Holding medical devices hostage
As medical devices become increasingly connected, security is emerging as a major issue, prompting device companies and healthcare providers to take action. Risk mitigation is critical to prevent security breaches that would not only tarnish company reputation but also cripple the global medical connectivity industry.
From mobile apps to insulin pumps, medical devices are becoming smarter. Forecasts suggest that by 2020, Internet-connected healthcare products are expected to be worth an estimated $285 billion in economic value. However, with the potential vulnerability to hackers and criminals, this connectivity does come at a price.
Beyond the security of individual devices, hospitals may also find themselves vulnerable, as demonstrated in February 2016 when hackers held the internal computer system ransom of a hospital in Hollywood.
Risk mitigation for connected devices
Medical device manufacturers and healthcare organizations are under mounting scrutiny to better secure and protect patient care equipment and systems from security threats. It became clear that medical devices are vulnerable to hacking, in 2015, following a government warning that an infusion pump could be modified remotely to deliver a fatal dose of medication. As medical devices make more and more use of wireless communication and Internet connectivity, it is not hard to imagine that without suitable countermeasures, more data breaches and even malicious attacks threatening the lives of patients could result.
A consistent approach to managing cyber security when developing devices is surely required.
While well-established risk management frameworks, (such as NIST 800-30) exist in conventional IT systems, it is widely recognized that little guidance is available for managing cyber security risks for medical devices.
A new framework
On that subject, the Association for the Advancement of Medical Instrumentation (AAMI) took a welcome step forward in moving medical device manufacturers towards a coherent security risk management framework. The Association’s report TIR57:2016 Principles for medical device security – risk management provides guidance for medical device manufacturers about how to manage the risks associated with security threats and the impact of these risks on data, confidentiality, integrity and device availability.
A new way of thinking
The recommendation is that manufacturers establish a companion security risk management process alongside their existing ANSI/AAMI/ISO 14971-based safety risk management process. This should not be too cumbersome as Medical Manufacturers are already familiar with ISO 14971, however, the approach taken to safety and security risk may need to differ. Safety risk involves evaluating the probability and severity of a hazard leading to harm. Security risk, on the other hand, assesses the likelihood that a threat will successfully exploit a device vulnerability, an event that could compromise system confidentiality, integrity, and/or availability.

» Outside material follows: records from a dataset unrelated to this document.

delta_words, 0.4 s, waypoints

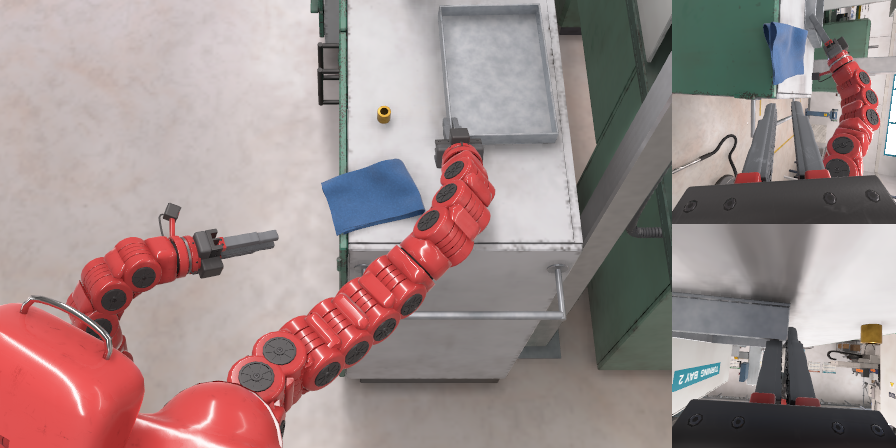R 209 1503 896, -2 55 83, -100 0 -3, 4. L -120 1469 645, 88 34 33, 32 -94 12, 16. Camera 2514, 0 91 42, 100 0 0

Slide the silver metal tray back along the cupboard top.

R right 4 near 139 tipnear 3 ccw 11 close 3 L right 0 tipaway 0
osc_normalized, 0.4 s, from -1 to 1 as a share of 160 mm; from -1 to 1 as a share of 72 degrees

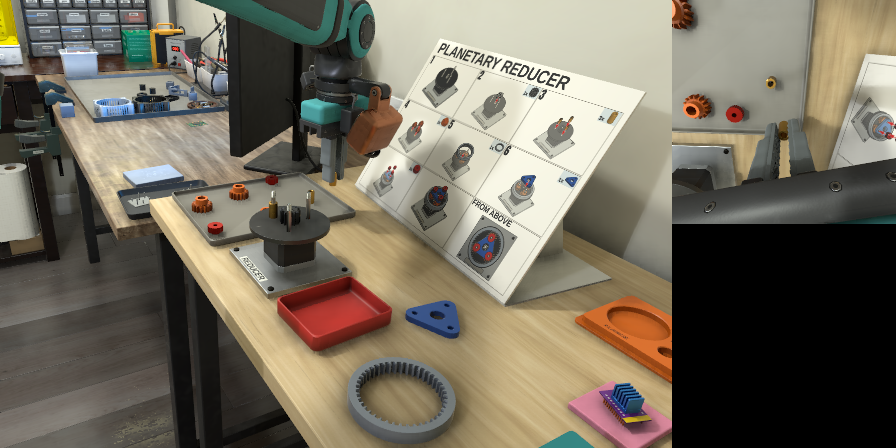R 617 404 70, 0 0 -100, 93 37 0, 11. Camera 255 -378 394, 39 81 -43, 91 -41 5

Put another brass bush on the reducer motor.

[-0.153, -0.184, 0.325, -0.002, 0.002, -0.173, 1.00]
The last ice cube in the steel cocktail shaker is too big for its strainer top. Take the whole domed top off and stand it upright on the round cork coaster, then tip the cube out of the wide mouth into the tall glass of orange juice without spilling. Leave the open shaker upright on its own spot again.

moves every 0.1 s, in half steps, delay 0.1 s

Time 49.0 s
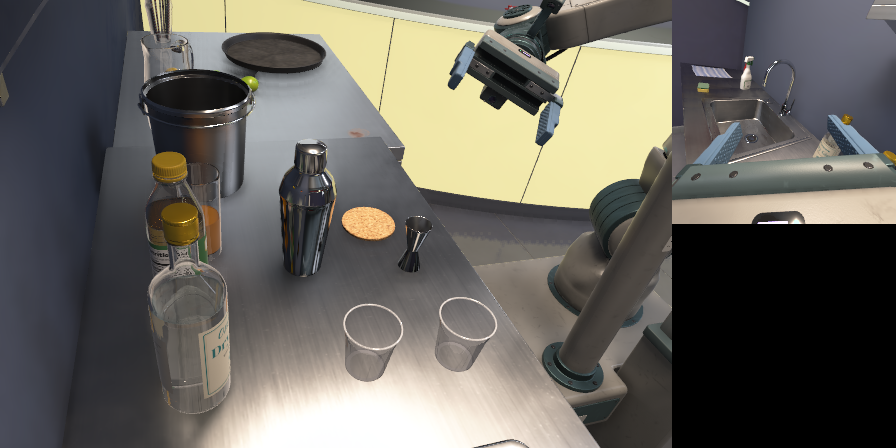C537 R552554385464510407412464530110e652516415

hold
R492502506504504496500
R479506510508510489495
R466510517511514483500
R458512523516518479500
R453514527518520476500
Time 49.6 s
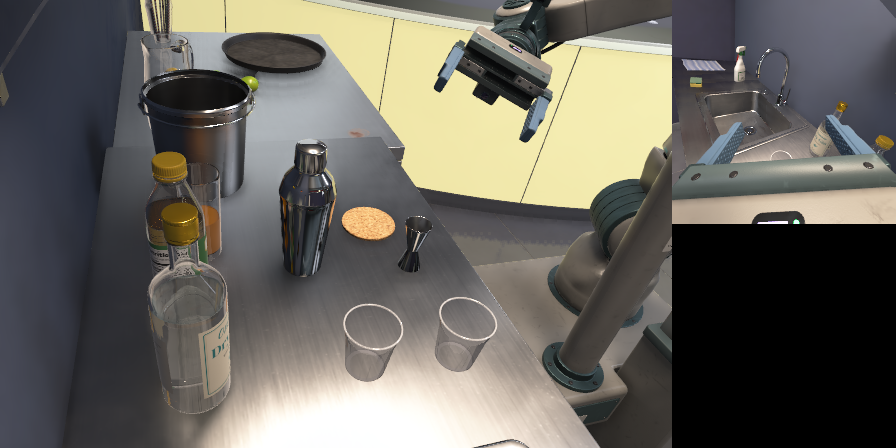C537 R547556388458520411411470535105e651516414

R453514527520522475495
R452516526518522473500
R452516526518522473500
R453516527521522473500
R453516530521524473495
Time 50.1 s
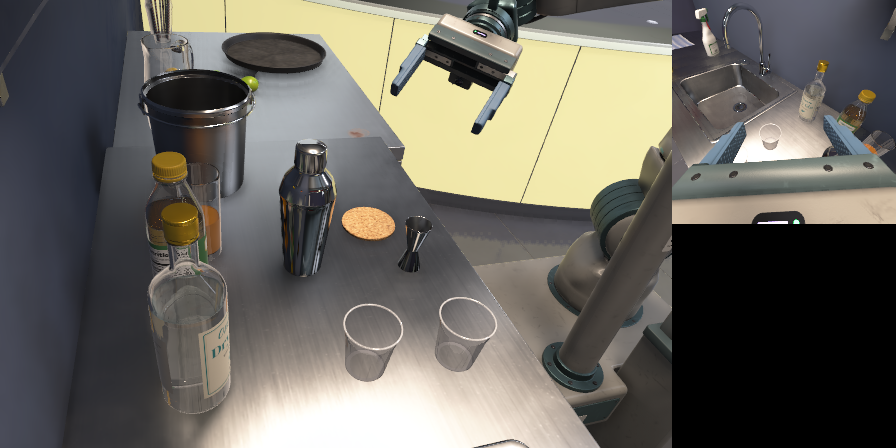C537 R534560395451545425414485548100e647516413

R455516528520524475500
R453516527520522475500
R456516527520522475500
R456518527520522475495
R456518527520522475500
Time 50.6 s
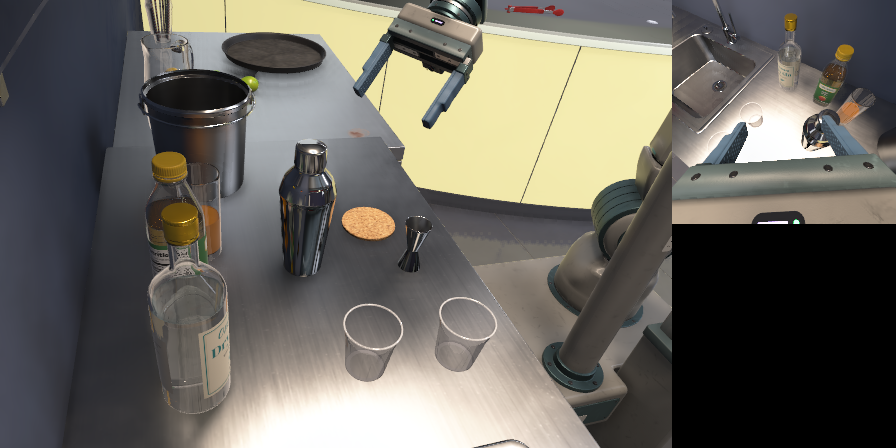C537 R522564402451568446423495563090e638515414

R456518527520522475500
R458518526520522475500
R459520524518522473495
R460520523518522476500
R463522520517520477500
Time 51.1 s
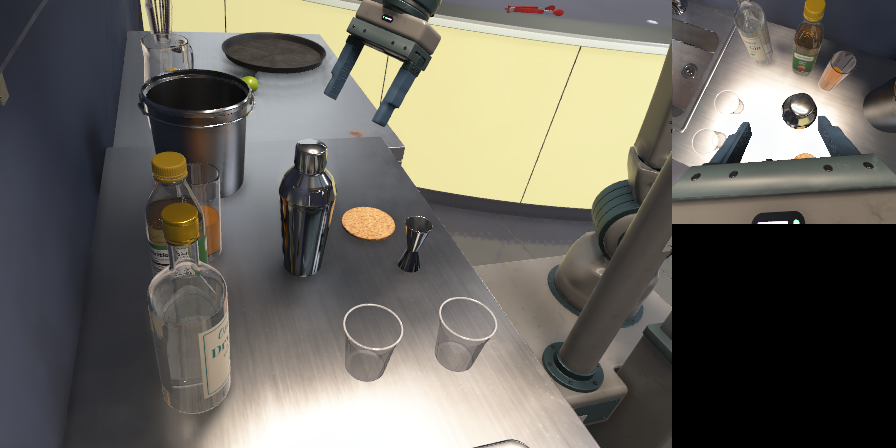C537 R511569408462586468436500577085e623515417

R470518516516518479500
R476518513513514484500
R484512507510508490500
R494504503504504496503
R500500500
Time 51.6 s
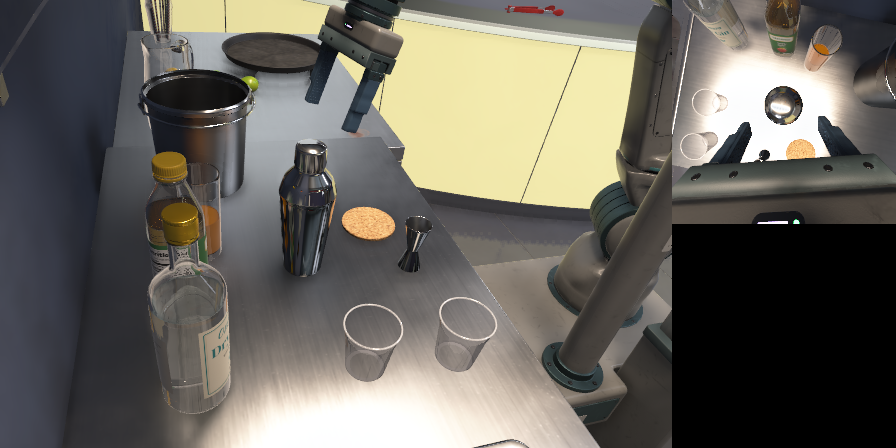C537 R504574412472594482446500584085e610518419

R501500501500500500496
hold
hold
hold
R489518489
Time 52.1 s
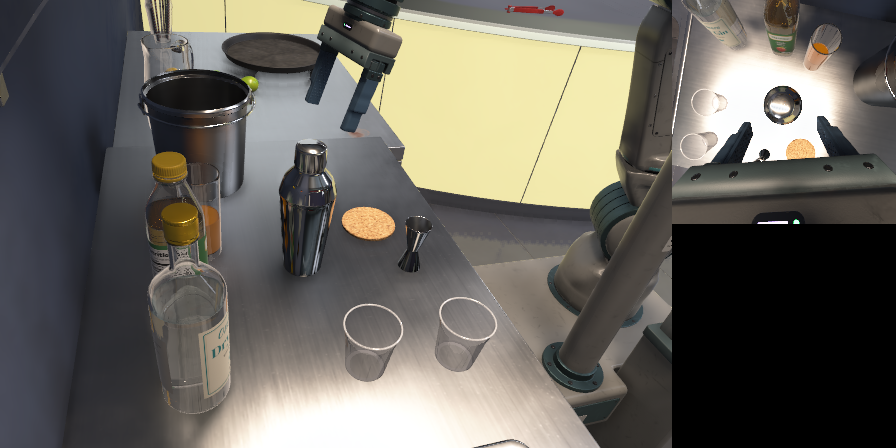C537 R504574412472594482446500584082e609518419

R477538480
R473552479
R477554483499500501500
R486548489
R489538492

Organizations should exercise caution when attempting to quantify the likelihood of a future adverse impact in purely traditional probabilistic terms. Instead, they should focus on the skills and motivations of an attacker, and whether the effort required to exploit a vulnerability is less than the perceived gain the attacker will achieve by compromising the system. As many a good Hollywood movie has told us over the years, this isn’t necessarily as straightforward an evaluation as one might hope.